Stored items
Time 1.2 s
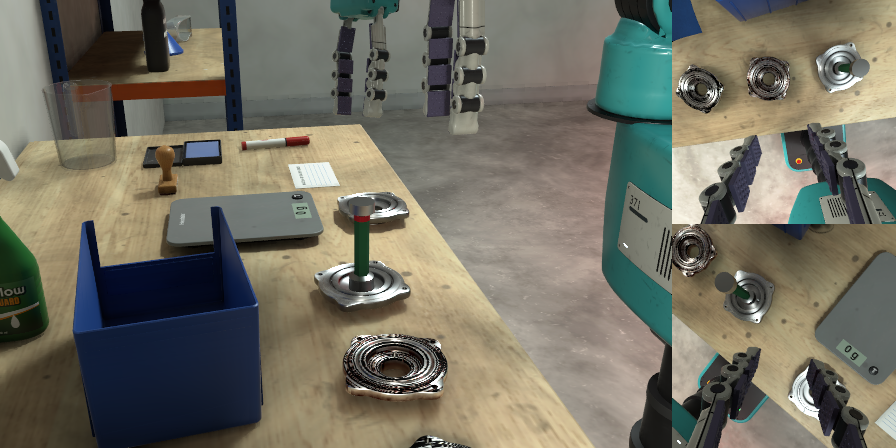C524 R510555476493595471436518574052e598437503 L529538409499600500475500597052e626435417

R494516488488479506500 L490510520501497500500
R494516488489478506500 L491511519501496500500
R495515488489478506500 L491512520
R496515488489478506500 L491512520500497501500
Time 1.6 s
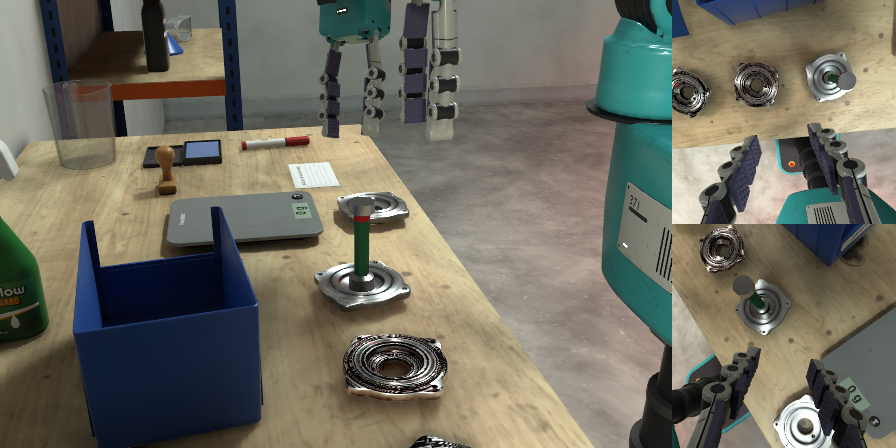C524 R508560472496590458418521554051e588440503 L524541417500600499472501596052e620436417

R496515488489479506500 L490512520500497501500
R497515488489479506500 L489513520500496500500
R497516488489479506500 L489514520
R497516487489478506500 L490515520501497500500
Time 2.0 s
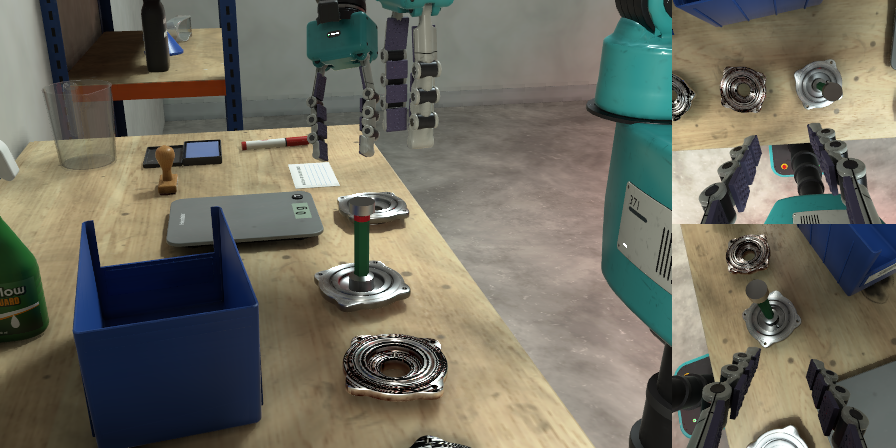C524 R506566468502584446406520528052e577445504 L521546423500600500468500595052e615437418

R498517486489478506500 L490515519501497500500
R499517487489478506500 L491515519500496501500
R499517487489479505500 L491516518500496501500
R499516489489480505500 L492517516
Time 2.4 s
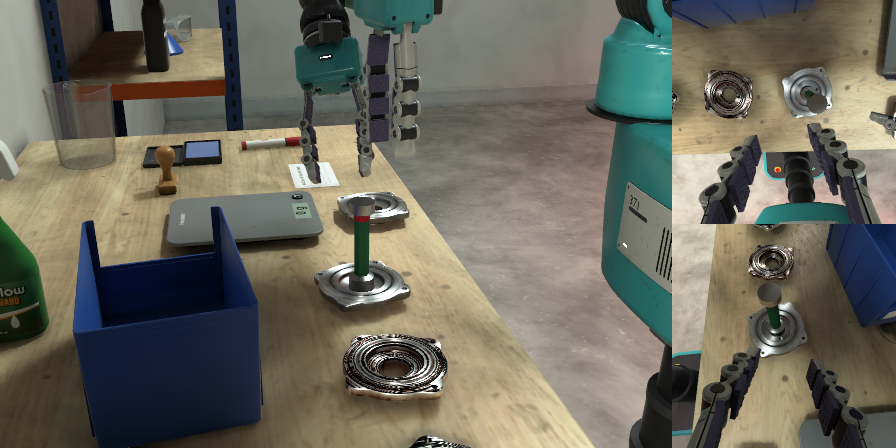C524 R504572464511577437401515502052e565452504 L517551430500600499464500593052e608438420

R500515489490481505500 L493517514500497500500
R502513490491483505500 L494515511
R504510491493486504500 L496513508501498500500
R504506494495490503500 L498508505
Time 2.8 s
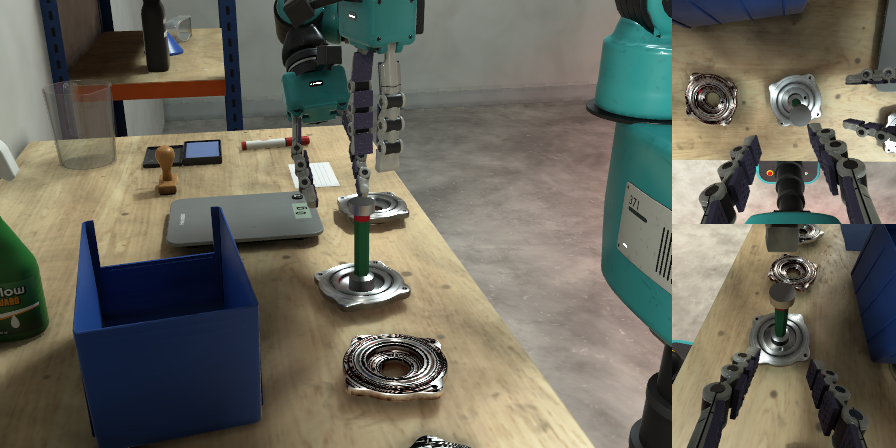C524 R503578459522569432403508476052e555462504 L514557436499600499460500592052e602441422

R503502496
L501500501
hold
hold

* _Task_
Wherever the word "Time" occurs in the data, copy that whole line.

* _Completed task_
Time 1.2 s
Time 1.6 s
Time 2.0 s
Time 2.4 s
Time 2.8 s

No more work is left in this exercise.